Vedi il rischio di una sostituzione, più o meno tacita, di altri attori dell’organizzazione nelle aree di competenze che dovrebbero essere proprie della funzione HR?

 

Scusa, ma com’è che gli HR non diventano mai direttori generali? Perché non hanno in mano le leve dell’organizzazione. Sì, fanno micro-organizzazione è vero. Stendono job description e profili di competenze, ma l’organizzazione chi la fa? La fa la Linea. Ho in mente un caso concreto che ha a che fare con la diversity. Visto che è sempre più difficile reperire risorse adeguate, dovresti attivarti per il reperimento internazionale - avvalendoti tra l’altro della nuova legge che riguarda i non laureati fuori quota -. Bene! Ma poi mentre se ne parla con entusiasmo in Confindustria, gli HR nicchiano. C’è il caso Albania, il cui Governo ha bloccato la dispersione dei laureati. Basterebbe dislocare da loro alcune attività e si potrebbe beneficiare di un’offerta consistente e adeguata. Per non parlare del milione di ingegneri che sforna ogni anno l’India. Ma aprire a questa prospettiva, vorrebbe dire farsi carico dei problemi del business, che gli HR faticano a sentire come loro.

 

Ma quindi quello di HR è un problema di leve a disposizione, di competenze, di ampiezza della loro job, o di che altro?

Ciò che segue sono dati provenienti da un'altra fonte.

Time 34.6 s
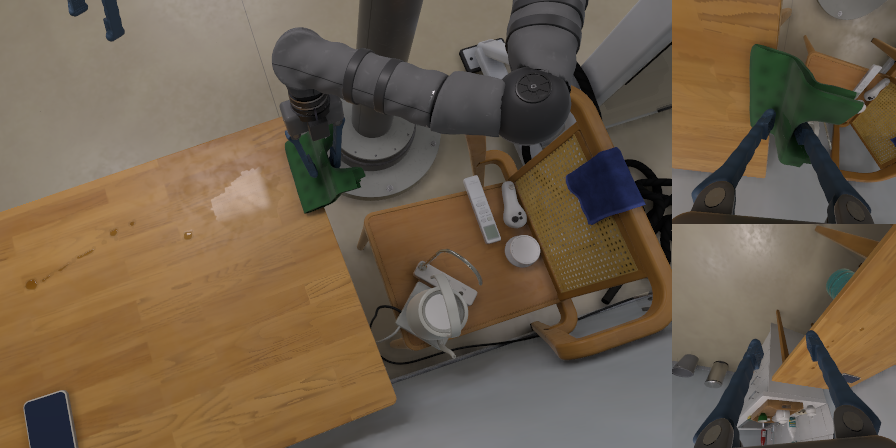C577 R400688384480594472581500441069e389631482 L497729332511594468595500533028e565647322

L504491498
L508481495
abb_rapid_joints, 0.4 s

Le leve ci sono, e sono quelle del business e dell’organizzazione. E, come ho ricordato poco fa, gli strumenti non mancano: c’è l’intera cassetta degli attrezzi del Total Quality da rivisitare e semmai aggiornare. A mio avviso, si tratta piuttosto di capire se l’HR accetta di impegnarsi sui terreni che davvero hanno la possibilità di produrre engagement e attivazione delle persone. Si tratta di assumere davvero la funzione di business partnership. Questione non nuova, ma ancora oggi rimane una sfida drammaticamente attuale.